The daughter watched them from the entrance to the Magister’s small workroom. Here, he kept only a small central desk and chair.

“I have four daughters and three sons. My sons and two of my daughters are in training around Zonama. They are concerned with defense. Who better to help us than Jedi?”

The Magister was a small man, wiry in build, with a long, narrow face and large eyes as black as those of his daughter. His hair, however, was of a pale shade of gray-blue more typical of a Ferroan. He did not wear Sekotan garments, just a simple pair of pants woven from plain beige Republic broadcloth and a loose-knit white shirt.

He had met them in the hall of the uppermost of three levels in this branch of the palace. The interiors of the three rooms they had seen thus far were plain to the point of austerity, though the furniture was well designed and comfortable, apparently made off Zonama. Obi-Wan was not familiar with Ferroan styles, but he judged that all the furniture here was from the Magister’s birth world and had been carried here by the original settlers.

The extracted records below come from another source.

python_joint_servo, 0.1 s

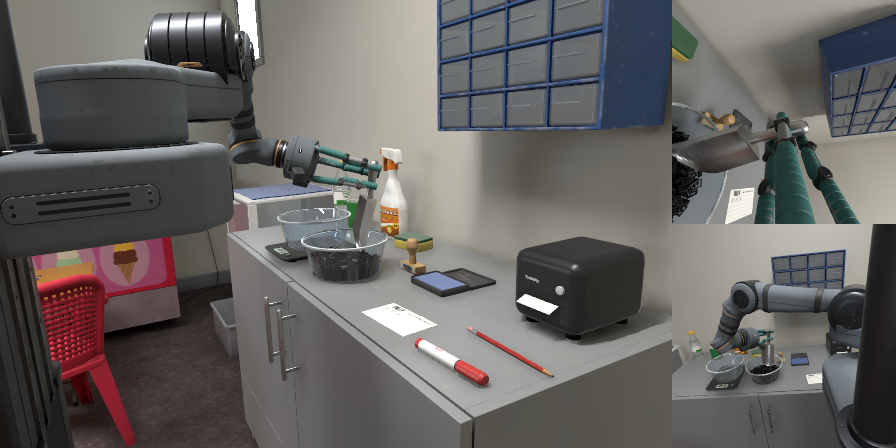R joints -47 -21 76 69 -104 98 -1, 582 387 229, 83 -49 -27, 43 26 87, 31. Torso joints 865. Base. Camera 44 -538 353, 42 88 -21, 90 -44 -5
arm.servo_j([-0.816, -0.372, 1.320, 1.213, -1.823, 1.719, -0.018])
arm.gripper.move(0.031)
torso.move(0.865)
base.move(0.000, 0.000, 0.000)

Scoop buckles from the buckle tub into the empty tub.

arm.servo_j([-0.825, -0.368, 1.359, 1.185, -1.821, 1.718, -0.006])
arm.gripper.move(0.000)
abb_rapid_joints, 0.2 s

“My assistants at Middle Distance tell me you paid in aurodiums,” the Magister said. “That was a tip-off. And then … your experience with the seed-partners confirmed my suspicions.”

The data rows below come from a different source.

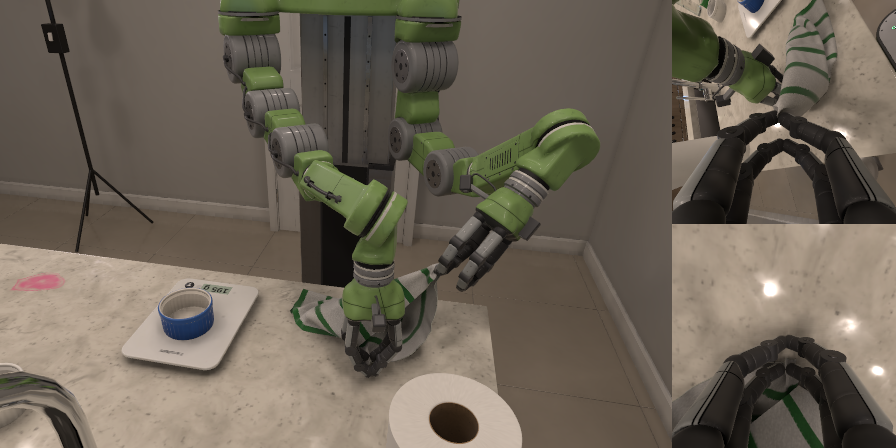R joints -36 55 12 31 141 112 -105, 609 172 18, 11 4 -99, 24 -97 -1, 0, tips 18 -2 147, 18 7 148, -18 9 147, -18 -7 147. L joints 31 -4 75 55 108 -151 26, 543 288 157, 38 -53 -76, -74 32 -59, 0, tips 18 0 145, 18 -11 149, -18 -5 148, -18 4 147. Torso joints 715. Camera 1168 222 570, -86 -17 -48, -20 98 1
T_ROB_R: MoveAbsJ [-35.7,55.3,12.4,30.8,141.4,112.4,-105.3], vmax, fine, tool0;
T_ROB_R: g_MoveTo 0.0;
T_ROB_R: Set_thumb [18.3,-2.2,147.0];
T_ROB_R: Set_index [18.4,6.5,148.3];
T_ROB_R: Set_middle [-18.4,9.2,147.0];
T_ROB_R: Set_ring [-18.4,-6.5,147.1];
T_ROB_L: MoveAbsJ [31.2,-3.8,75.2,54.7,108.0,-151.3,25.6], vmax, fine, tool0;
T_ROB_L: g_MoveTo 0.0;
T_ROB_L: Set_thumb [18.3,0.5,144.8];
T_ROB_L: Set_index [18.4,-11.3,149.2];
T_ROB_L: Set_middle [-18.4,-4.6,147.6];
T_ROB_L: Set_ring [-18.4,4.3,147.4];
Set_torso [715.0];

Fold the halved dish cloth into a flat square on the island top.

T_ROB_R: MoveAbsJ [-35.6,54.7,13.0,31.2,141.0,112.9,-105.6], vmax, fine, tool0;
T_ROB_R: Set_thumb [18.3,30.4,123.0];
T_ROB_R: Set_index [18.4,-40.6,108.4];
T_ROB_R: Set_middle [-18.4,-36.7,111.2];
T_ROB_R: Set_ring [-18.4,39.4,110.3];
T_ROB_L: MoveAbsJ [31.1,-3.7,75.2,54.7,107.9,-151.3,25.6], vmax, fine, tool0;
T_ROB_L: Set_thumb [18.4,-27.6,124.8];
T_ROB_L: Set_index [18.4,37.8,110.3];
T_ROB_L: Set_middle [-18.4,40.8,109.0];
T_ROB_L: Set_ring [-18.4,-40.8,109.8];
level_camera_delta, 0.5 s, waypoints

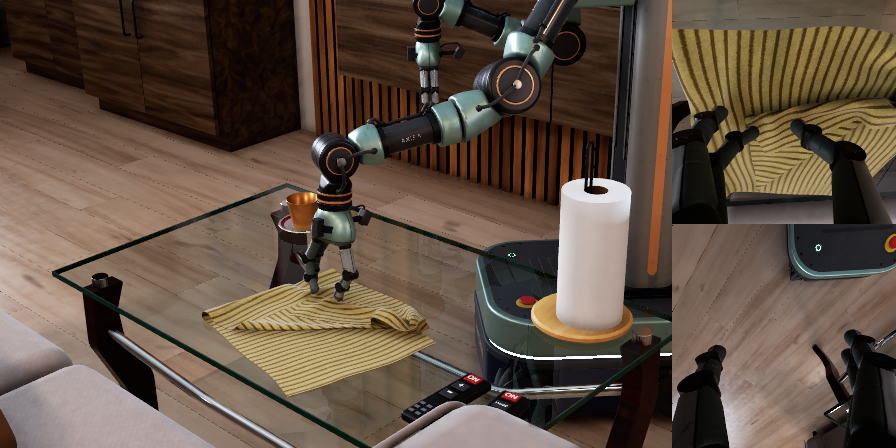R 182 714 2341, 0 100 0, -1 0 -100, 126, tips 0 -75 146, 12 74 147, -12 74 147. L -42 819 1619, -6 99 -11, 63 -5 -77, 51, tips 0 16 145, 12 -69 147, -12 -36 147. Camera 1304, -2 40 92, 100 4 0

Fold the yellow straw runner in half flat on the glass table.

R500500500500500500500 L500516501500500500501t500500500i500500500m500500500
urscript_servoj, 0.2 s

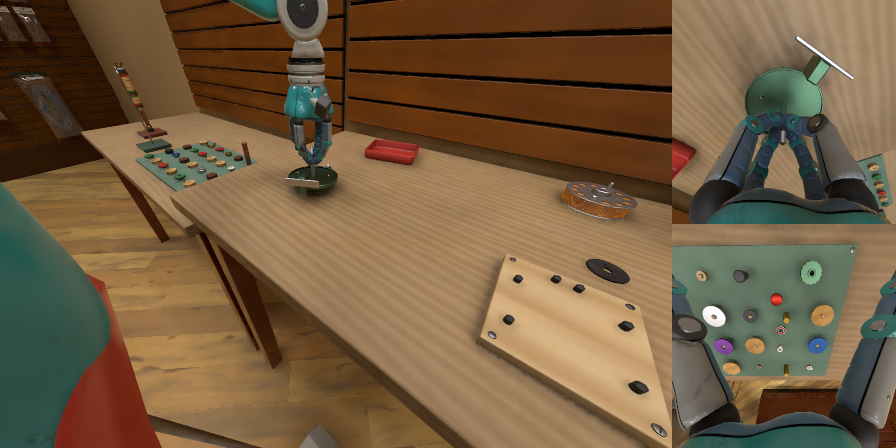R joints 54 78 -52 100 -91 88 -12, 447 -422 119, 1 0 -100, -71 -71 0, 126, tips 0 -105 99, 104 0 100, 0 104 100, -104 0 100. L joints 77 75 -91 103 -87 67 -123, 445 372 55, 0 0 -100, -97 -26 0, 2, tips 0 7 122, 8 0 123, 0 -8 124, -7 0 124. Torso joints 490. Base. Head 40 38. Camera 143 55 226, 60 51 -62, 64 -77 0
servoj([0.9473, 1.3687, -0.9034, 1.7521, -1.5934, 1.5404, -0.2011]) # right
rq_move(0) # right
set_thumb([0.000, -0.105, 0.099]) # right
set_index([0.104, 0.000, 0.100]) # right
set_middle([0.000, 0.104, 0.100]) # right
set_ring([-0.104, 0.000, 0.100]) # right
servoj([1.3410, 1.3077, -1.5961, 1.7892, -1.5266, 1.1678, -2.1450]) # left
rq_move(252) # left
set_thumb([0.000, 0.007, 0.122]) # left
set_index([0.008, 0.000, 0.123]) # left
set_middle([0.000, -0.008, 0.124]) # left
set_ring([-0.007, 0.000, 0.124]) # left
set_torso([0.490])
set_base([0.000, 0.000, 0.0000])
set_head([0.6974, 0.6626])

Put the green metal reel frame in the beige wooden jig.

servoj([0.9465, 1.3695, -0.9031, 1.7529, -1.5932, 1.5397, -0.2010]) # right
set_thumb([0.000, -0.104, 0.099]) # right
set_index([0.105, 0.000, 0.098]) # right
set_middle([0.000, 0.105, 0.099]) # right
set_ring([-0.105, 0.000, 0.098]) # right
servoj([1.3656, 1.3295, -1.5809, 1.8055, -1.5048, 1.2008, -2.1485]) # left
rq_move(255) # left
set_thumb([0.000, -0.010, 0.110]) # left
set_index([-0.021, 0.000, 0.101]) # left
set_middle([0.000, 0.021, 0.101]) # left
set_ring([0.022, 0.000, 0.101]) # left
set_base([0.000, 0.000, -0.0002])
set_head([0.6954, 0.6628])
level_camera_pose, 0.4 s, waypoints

The last of the sunset glanced from golden clouds down into the room through a spherical skylight, shading golden-orange the top of the desk and a pile of extracts and readers.

The room smelled of ashes, and also of the eternal sulfide of the springs.

“We did not intend deception,” Obi-Wan said.

“You did not announce yourselves as Jedi,” the Magister said. His fingers moved restlessly, rubbing against each other. “Well, there was never a need for deceit. I have nothing against the Jedi. In fact, I owe them a great deal. I have nothing against the Republic they serve, and
I have nothing to hide … except an entire planet. My home.” He chuckled. “That’s all I’m protecting.”